After preoperative chemotherapy, the 39 patients were transferred for surgery at national referral centers; 33 of these patients completed surgery. Three patients died during transfer, one died during surgery, one was LTFU, and one was awaiting surgery at the end of the study period. Of 33 patients for whom surgical transfer dates were documented, 60.6% of patients (n = 20) were beyond the 21-day time frame recommended by SIOP.
Including the four patients transferred to BCCOE after surgical resection, 19 of 37 patients completed the 10-cycle high-risk postoperative chemotherapy over a median of 200 days (IQR, 195 to 233 days; expected duration of 182 days); two of these patients were later LTFU. The remaining 18 patients were continuing treatment (n = 11), died after relapse that was clinically noted and verified by imaging (n = 2), were alive with relapse (n = 1), or were LTFU (n = 4). Finally, two patients (one stage III patient and one stage IV patient) received radiotherapy, both of whom remain alive without disease.
Outcomes
At the end of the study period (Table 2), 30 patients (56.6%) were alive and all but one remained disease free, 16 patients (30.2%) died, and seven patients (13.2%) were LTFU. Of the 17 patients who completed treatment and are in active follow-up, 10 patients were alive at 6 months after completion of their treatment, and five patients were at 1 year. In the case that outcomes are stratified by stage (Data Supplement), it seems that patients with early-stage disease do better, but a fair portion of patients with late-stage WT also do well (Data Supplement); longer term follow-up will be needed to elucidate any relation.
Table 2.
Of the 16 patient deaths, six were classified as disease related (four patients died before initiation of treatment, and two died as a result of relapse on therapy) and 10 were considered treatment related. Of these 10 patients, three had documented evidence of malnutrition, and for the remainder, the cause of death was not clear.
Delays and Toxicity
Medical delays in therapy (Data Supplement) most commonly were a result of neutropenia, febrile neutropenia, infections, and other laboratory abnormalities (six delays during preoperative chemotherapy and 28 delays during postoperative chemotherapy). Focusing on hematologic toxicity, the incidence of severe grade 4 neutropenia increased with duration of treatment (zero patients at intake to 19 during postoperative chemotherapy).Inadequate patient resources contributed to socioeconomic-driven delays for seven patients who experienced a total of 16 unique delays in care; one delay occurred during preoperative chemotherapy, and 15 occurred during postoperative chemotherapy. Reasons included ill family members and financial or logistical barriers to transportation.
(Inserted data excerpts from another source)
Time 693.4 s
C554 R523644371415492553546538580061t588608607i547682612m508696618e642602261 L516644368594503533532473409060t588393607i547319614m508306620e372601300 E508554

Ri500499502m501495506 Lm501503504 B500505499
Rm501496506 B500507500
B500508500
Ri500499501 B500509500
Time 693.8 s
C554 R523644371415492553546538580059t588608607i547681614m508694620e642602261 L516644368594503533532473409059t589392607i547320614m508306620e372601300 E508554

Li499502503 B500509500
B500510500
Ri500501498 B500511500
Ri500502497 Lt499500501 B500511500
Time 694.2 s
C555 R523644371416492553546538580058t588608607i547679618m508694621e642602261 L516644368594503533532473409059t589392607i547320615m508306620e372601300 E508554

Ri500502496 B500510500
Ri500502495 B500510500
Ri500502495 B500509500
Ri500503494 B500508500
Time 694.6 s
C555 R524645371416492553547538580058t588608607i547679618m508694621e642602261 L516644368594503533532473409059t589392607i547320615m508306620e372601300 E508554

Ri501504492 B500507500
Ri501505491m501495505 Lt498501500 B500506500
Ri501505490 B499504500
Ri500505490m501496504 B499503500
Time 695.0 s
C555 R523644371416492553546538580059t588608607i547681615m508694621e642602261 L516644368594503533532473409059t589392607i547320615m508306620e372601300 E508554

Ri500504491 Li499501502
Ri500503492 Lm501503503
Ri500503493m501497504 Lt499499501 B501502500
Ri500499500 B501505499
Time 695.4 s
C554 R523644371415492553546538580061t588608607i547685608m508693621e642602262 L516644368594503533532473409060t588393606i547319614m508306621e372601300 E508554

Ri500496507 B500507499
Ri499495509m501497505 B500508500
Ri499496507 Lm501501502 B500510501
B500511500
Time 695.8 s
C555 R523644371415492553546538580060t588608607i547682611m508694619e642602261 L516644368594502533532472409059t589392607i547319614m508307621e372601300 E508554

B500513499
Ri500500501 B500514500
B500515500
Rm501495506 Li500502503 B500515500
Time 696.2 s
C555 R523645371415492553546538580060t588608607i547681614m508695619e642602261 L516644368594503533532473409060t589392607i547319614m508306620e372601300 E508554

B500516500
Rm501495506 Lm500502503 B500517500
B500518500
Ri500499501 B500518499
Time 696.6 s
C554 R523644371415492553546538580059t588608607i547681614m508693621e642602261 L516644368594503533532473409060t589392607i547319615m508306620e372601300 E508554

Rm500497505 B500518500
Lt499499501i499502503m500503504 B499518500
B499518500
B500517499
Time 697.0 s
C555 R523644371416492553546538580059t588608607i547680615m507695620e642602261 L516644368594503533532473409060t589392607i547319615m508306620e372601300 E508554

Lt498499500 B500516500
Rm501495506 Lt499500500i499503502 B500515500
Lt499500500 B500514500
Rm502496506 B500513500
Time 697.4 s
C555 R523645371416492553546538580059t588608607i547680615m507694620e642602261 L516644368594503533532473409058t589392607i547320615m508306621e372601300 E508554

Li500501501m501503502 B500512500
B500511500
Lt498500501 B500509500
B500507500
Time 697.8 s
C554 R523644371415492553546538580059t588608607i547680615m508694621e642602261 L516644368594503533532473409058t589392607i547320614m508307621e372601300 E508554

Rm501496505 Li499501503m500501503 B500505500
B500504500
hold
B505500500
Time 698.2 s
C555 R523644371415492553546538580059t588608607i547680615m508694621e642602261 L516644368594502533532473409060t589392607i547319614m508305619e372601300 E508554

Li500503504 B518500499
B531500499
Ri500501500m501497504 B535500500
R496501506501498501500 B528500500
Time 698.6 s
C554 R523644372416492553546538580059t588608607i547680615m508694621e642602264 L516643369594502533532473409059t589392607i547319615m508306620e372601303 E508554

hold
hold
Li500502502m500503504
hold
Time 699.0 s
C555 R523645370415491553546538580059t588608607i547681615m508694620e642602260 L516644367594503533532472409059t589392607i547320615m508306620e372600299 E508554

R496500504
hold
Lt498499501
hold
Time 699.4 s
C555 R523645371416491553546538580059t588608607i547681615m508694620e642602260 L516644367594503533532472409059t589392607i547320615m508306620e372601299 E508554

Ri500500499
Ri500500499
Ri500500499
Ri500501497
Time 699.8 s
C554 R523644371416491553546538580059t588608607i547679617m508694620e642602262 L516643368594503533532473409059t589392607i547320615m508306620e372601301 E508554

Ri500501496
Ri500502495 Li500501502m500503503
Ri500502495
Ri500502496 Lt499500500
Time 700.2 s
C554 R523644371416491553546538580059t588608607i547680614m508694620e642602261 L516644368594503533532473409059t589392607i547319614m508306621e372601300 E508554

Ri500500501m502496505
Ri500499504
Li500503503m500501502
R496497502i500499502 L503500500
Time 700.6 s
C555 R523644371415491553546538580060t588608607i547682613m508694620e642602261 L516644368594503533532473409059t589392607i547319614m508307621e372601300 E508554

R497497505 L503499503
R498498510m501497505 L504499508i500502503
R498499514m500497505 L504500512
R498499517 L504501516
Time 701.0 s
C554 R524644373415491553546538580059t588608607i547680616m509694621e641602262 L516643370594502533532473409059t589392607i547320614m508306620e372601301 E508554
Last, delays arose secondary to limitations of the health care system. Treatment for two patients was delayed after inability to obtain vincristine for preoperative chemotherapy, and delays occurred for three patients as a result of dactinomycin shortages during postoperative chemotherapy. Although radiotherapy is not currently part of the national protocol, 30 patients with confirmed stage III to V disease would have qualified for radiotherapy according to SIOP guidelines, whereas only two patients actually received radiation.
DISCUSSION
At the BCCOE from July 2012 to June 2014, nephroblastoma represented more than 20% of the pediatric cancers seen and was the most common childhood malignancy.13 The incidence is similar to that reported from Zambia and other centers in Africa.10,16 This is in contrast to the United States, where WT accounts for only 5% of childhood cancers.17 Whether this represents a true difference based on underlying biologic factors or reflects referral and presentation biases is currently unknown. As a result of the slow growth and few symptoms early in the course of WT, these patients may be over-represented because they survive long enough to present for medical evaluation.
More than half of patients presented with advanced disease similar to that seen in other resource-constrained settings.3,6,18,19 In contrast, in the United States, only 35% of patients present with stage III or greater disease.20 However, staging was imperfect in our study, and the distribution could have been skewed toward either understaging (lack of access to full imaging work-up and incomplete surgical reporting) or overstaging (benign lesions being mistaken for metastases or large tumors mistaken for bilateral tumors on ultrasound). Age and sex distribution were comparable to that seen in similar settings and the United States.5,6,21
Our reported outcomes and toxicities for patients with nephroblastoma were encouraging. Although much higher than reported in high-income countries, less than 20% of patients experienced mortality from therapy-related causes, suggesting the current protocol was tolerable for the majority of patients. Treatment-related deaths occurred early in the treatment course during the preoperative chemotherapy and surgery phase. Furthermore, deaths particularly early in treatment were often difficult to distinguish from deaths as a result of disease, given limitations in postmortem documentation. The LTFU rate was 13.2%, which is less than the 20% reported in a Moroccan cohort.22 This is perhaps a result of subsidized chemotherapy and social supports at BCCOE5,6; however, we currently do not have sufficient data to evaluate contributing factors. Relapse rates may also be probed in the future with additional data.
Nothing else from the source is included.